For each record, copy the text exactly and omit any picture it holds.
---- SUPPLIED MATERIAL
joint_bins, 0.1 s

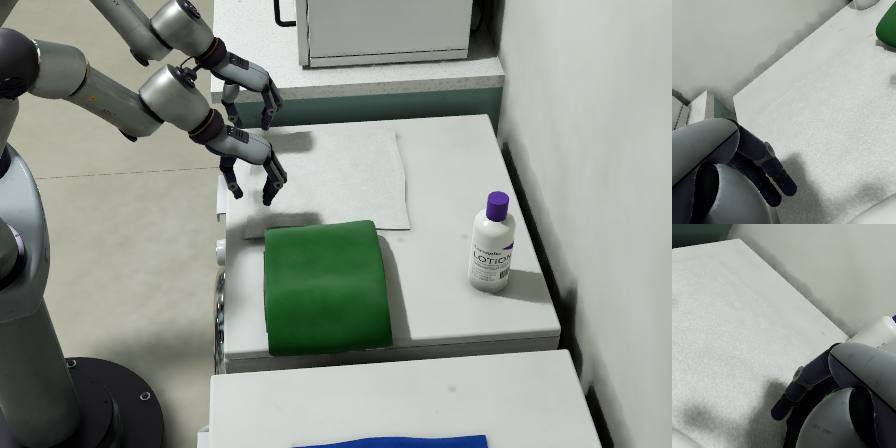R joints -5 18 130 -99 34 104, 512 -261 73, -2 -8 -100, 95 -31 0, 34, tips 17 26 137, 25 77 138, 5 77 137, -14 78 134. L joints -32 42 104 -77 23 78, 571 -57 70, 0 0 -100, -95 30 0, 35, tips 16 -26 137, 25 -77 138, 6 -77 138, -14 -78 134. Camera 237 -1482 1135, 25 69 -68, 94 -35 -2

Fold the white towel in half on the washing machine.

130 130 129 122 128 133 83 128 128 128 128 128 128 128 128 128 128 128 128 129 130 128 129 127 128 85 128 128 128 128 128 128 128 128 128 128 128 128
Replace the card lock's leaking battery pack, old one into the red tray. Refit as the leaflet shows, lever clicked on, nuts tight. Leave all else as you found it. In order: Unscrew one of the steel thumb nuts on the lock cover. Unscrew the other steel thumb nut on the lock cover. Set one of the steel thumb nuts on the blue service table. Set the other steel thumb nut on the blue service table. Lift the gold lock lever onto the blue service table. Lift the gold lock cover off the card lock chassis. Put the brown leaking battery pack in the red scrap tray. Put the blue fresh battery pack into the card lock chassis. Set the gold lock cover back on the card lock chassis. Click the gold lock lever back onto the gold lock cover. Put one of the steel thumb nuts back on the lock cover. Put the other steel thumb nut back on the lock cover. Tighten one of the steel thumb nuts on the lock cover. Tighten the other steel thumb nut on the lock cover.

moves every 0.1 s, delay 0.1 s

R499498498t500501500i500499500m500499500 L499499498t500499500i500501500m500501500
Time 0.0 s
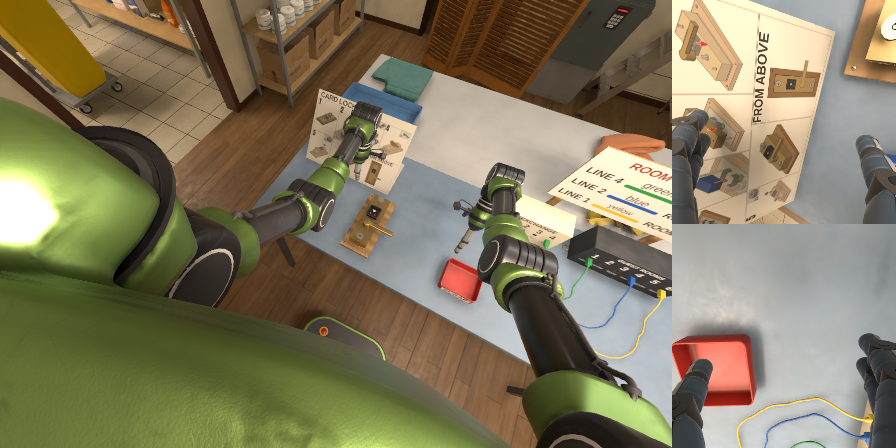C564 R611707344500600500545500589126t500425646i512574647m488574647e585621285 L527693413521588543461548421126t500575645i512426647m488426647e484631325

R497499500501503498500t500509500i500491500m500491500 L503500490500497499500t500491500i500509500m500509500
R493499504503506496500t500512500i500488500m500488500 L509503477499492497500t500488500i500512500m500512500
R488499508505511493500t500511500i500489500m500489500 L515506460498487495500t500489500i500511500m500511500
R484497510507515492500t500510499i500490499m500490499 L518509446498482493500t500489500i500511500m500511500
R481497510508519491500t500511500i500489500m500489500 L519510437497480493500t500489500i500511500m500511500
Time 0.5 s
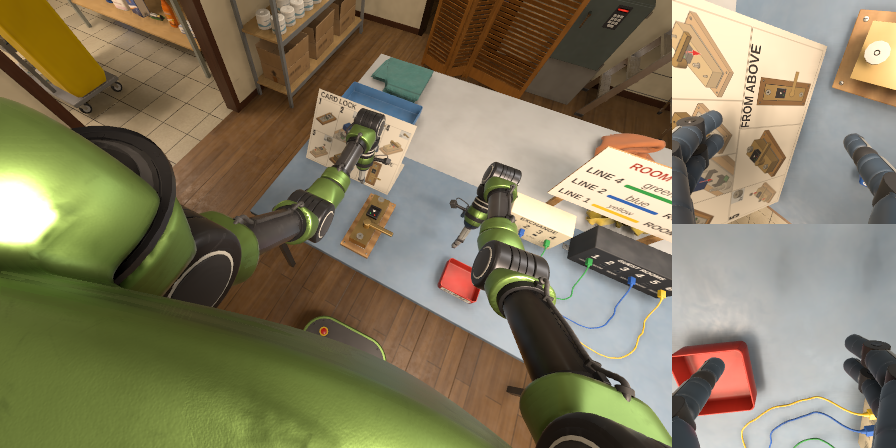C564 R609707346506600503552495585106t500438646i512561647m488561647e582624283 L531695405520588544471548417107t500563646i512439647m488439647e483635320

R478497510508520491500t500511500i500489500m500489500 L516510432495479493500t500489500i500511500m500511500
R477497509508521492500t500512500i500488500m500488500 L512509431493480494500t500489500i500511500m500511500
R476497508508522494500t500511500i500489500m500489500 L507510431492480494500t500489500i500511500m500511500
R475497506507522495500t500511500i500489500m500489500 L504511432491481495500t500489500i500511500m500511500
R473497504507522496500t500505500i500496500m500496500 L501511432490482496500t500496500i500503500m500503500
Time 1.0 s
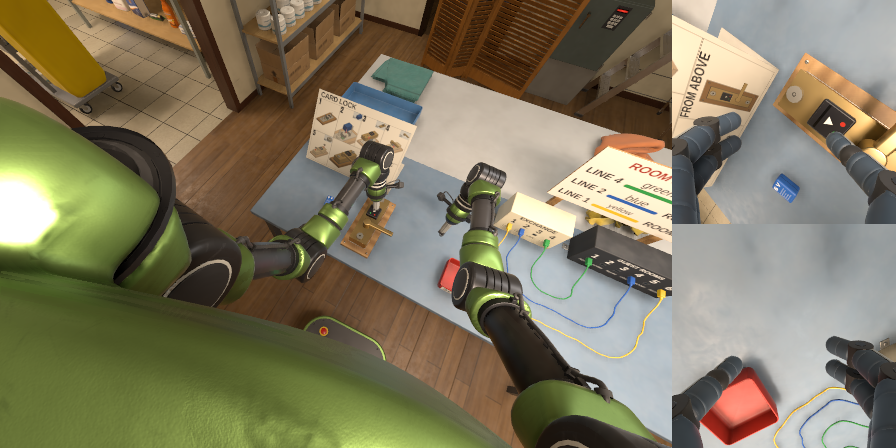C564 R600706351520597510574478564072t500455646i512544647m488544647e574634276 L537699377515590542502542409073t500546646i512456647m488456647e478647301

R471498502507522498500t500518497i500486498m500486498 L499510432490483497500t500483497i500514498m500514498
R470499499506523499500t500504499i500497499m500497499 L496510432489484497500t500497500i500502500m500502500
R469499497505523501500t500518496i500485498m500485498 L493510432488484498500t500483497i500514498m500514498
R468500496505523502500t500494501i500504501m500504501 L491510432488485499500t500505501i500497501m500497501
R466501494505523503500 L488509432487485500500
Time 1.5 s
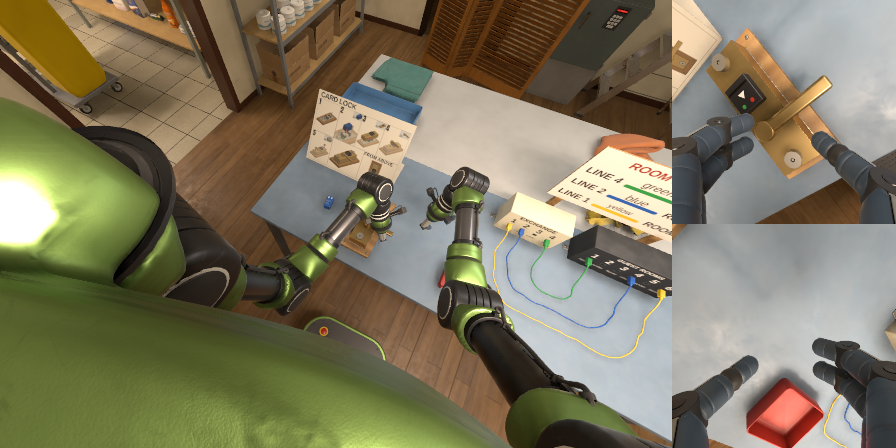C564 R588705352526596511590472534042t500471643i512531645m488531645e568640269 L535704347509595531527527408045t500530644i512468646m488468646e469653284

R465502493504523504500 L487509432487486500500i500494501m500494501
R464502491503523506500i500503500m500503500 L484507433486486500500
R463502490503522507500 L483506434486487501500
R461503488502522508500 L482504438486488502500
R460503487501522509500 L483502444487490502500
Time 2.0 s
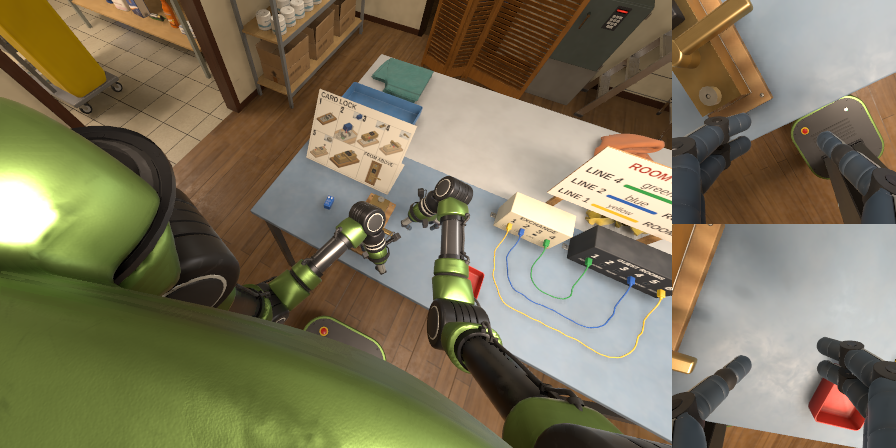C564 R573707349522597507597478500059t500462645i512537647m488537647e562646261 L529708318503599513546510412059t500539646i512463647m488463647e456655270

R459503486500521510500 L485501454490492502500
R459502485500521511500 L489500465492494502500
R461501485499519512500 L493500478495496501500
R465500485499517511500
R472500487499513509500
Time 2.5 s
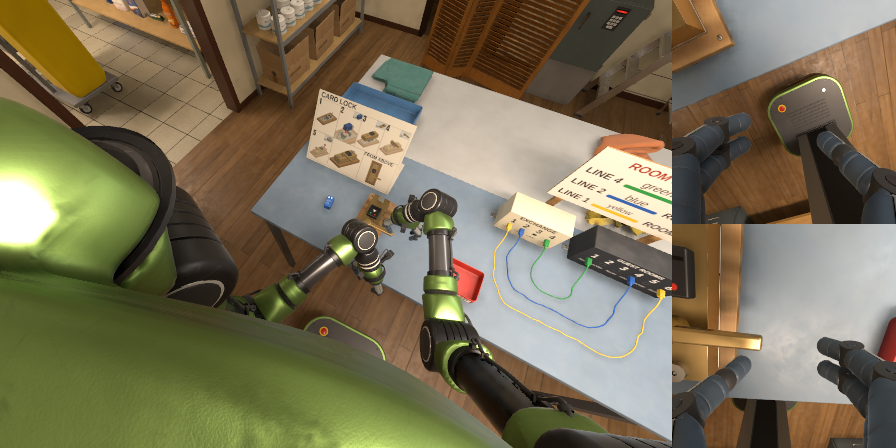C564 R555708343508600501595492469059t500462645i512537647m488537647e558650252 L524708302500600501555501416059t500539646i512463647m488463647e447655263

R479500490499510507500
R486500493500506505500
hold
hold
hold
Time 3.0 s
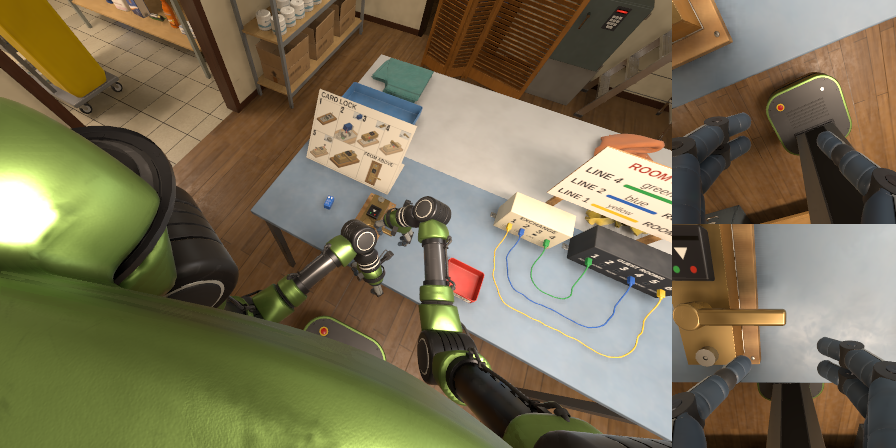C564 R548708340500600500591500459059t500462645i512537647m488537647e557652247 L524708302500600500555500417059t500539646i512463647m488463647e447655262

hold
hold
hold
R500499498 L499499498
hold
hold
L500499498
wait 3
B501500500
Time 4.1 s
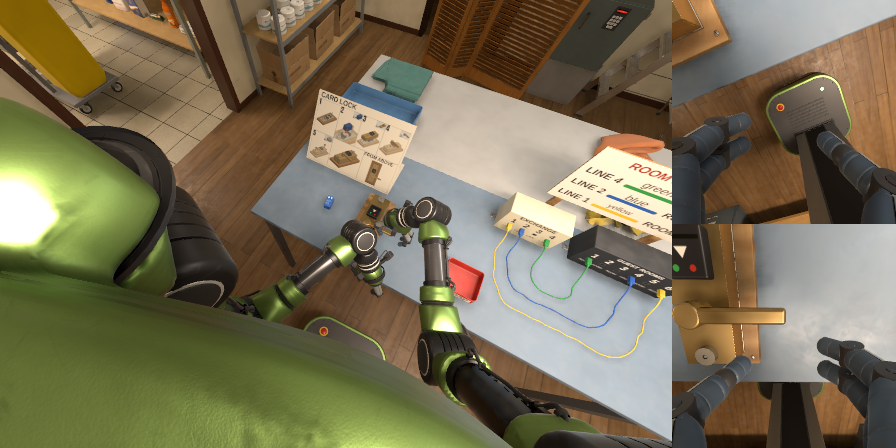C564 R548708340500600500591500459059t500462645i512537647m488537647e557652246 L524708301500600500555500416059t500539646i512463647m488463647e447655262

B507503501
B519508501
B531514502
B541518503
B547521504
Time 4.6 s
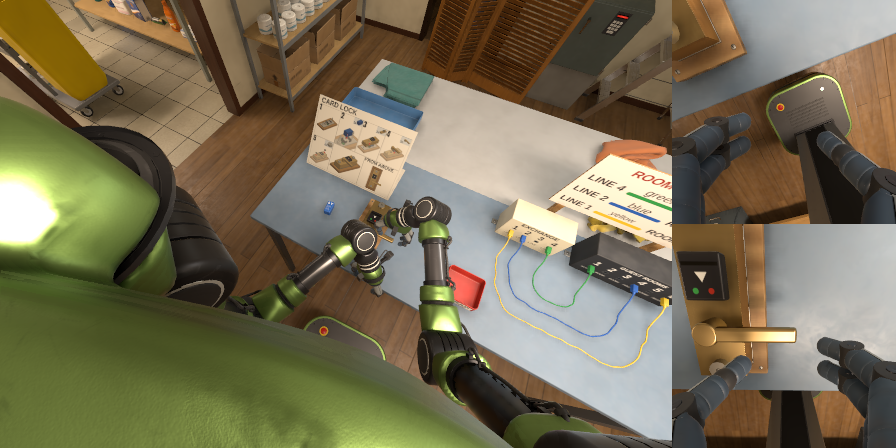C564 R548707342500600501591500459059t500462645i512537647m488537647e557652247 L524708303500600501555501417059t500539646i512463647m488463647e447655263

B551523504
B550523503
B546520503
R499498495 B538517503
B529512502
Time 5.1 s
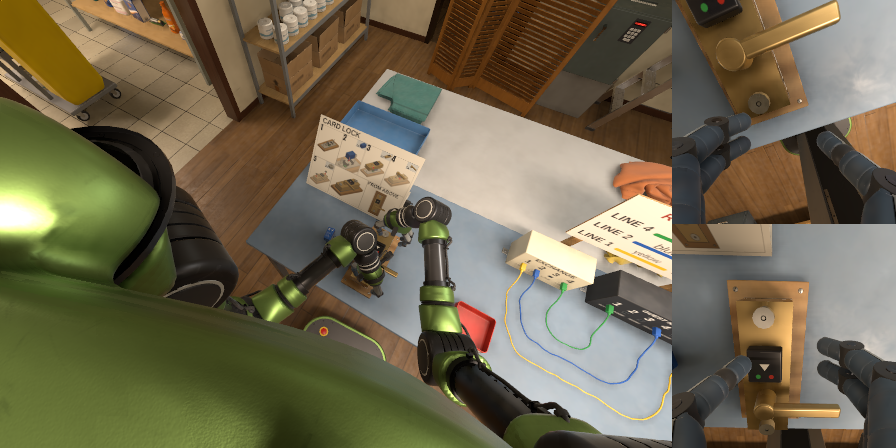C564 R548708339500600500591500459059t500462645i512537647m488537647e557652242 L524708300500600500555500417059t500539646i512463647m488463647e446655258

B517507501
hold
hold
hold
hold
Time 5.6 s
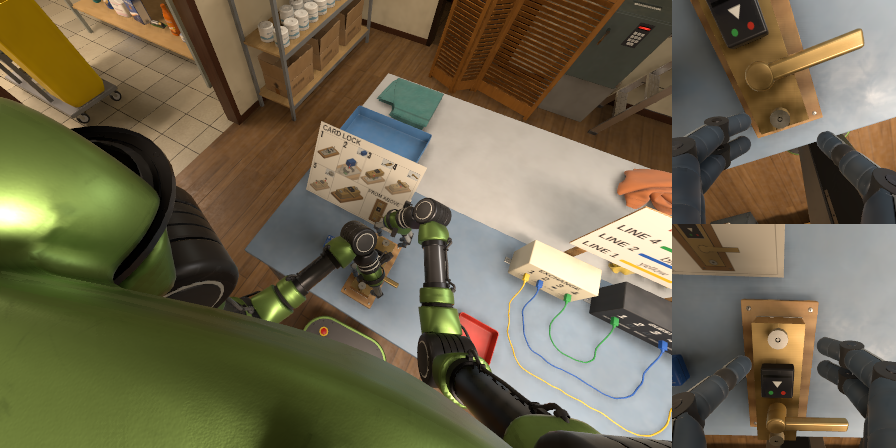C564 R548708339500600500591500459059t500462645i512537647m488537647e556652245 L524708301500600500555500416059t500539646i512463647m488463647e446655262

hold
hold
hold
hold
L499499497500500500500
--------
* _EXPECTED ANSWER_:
joint_bins, 0.1 s

R joints -5 18 130 -99 34 104, 512 -261 73, -2 -8 -100, 95 -31 0, 34, tips 17 26 137, 25 77 138, 5 77 137, -14 78 134. L joints -32 42 104 -77 23 78, 571 -57 70, 0 0 -100, -95 30 0, 35, tips 16 -26 137, 25 -77 138, 6 -77 138, -14 -78 134. Camera 237 -1482 1135, 25 69 -68, 94 -35 -2

Fold the white towel in half on the washing machine.

130 130 129 122 128 133 83 128 128 128 128 128 128 128 128 128 128 128 128 129 130 128 129 127 128 85 128 128 128 128 128 128 128 128 128 128 128 128
Replace the card lock's leaking battery pack, old one into the red tray. Refit as the leaflet shows, lever clicked on, nuts tight. Leave all else as you found it. In order: Unscrew one of the steel thumb nuts on the lock cover. Unscrew the other steel thumb nut on the lock cover. Set one of the steel thumb nuts on the blue service table. Set the other steel thumb nut on the blue service table. Lift the gold lock lever onto the blue service table. Lift the gold lock cover off the card lock chassis. Put the brown leaking battery pack in the red scrap tray. Put the blue fresh battery pack into the card lock chassis. Set the gold lock cover back on the card lock chassis. Click the gold lock lever back onto the gold lock cover. Put one of the steel thumb nuts back on the lock cover. Put the other steel thumb nut back on the lock cover. Tighten one of the steel thumb nuts on the lock cover. Tighten the other steel thumb nut on the lock cover.

moves every 0.1 s, delay 0.1 s

R499498498t500501500i500499500m500499500 L499499498t500499500i500501500m500501500
Time 0.0 s
C564 R611707344500600500545500589126t500425646i512574647m488574647e585621285 L527693413521588543461548421126t500575645i512426647m488426647e484631325

R497499500501503498500t500509500i500491500m500491500 L503500490500497499500t500491500i500509500m500509500
R493499504503506496500t500512500i500488500m500488500 L509503477499492497500t500488500i500512500m500512500
R488499508505511493500t500511500i500489500m500489500 L515506460498487495500t500489500i500511500m500511500
R484497510507515492500t500510499i500490499m500490499 L518509446498482493500t500489500i500511500m500511500
R481497510508519491500t500511500i500489500m500489500 L519510437497480493500t500489500i500511500m500511500
Time 0.5 s
C564 R609707346506600503552495585106t500438646i512561647m488561647e582624283 L531695405520588544471548417107t500563646i512439647m488439647e483635320

R478497510508520491500t500511500i500489500m500489500 L516510432495479493500t500489500i500511500m500511500
R477497509508521492500t500512500i500488500m500488500 L512509431493480494500t500489500i500511500m500511500
R476497508508522494500t500511500i500489500m500489500 L507510431492480494500t500489500i500511500m500511500
R475497506507522495500t500511500i500489500m500489500 L504511432491481495500t500489500i500511500m500511500
R473497504507522496500t500505500i500496500m500496500 L501511432490482496500t500496500i500503500m500503500
Time 1.0 s
C564 R600706351520597510574478564072t500455646i512544647m488544647e574634276 L537699377515590542502542409073t500546646i512456647m488456647e478647301

R471498502507522498500t500518497i500486498m500486498 L499510432490483497500t500483497i500514498m500514498
R470499499506523499500t500504499i500497499m500497499 L496510432489484497500t500497500i500502500m500502500
R469499497505523501500t500518496i500485498m500485498 L493510432488484498500t500483497i500514498m500514498
R468500496505523502500t500494501i500504501m500504501 L491510432488485499500t500505501i500497501m500497501
R466501494505523503500 L488509432487485500500
Time 1.5 s
C564 R588705352526596511590472534042t500471643i512531645m488531645e568640269 L535704347509595531527527408045t500530644i512468646m488468646e469653284

R465502493504523504500 L487509432487486500500i500494501m500494501
R464502491503523506500i500503500m500503500 L484507433486486500500
R463502490503522507500 L483506434486487501500
R461503488502522508500 L482504438486488502500
R460503487501522509500 L483502444487490502500
Time 2.0 s
C564 R573707349522597507597478500059t500462645i512537647m488537647e562646261 L529708318503599513546510412059t500539646i512463647m488463647e456655270

R459503486500521510500 L485501454490492502500
R459502485500521511500 L489500465492494502500
R461501485499519512500 L493500478495496501500
R465500485499517511500
R472500487499513509500
Time 2.5 s
C564 R555708343508600501595492469059t500462645i512537647m488537647e558650252 L524708302500600501555501416059t500539646i512463647m488463647e447655263

R479500490499510507500
R486500493500506505500
hold
hold
hold
Time 3.0 s
C564 R548708340500600500591500459059t500462645i512537647m488537647e557652247 L524708302500600500555500417059t500539646i512463647m488463647e447655262

hold
hold
hold
R500499498 L499499498
hold
hold
L500499498
wait 3
B501500500
Time 4.1 s
C564 R548708340500600500591500459059t500462645i512537647m488537647e557652246 L524708301500600500555500416059t500539646i512463647m488463647e447655262

B507503501
B519508501
B531514502
B541518503
B547521504
Time 4.6 s
C564 R548707342500600501591500459059t500462645i512537647m488537647e557652247 L524708303500600501555501417059t500539646i512463647m488463647e447655263

B551523504
B550523503
B546520503
R499498495 B538517503
B529512502
Time 5.1 s
C564 R548708339500600500591500459059t500462645i512537647m488537647e557652242 L524708300500600500555500417059t500539646i512463647m488463647e446655258

B517507501
hold
hold
hold
hold
Time 5.6 s
C564 R548708339500600500591500459059t500462645i512537647m488537647e556652245 L524708301500600500555500416059t500539646i512463647m488463647e446655262

hold
hold
hold
hold
L499499497500500500500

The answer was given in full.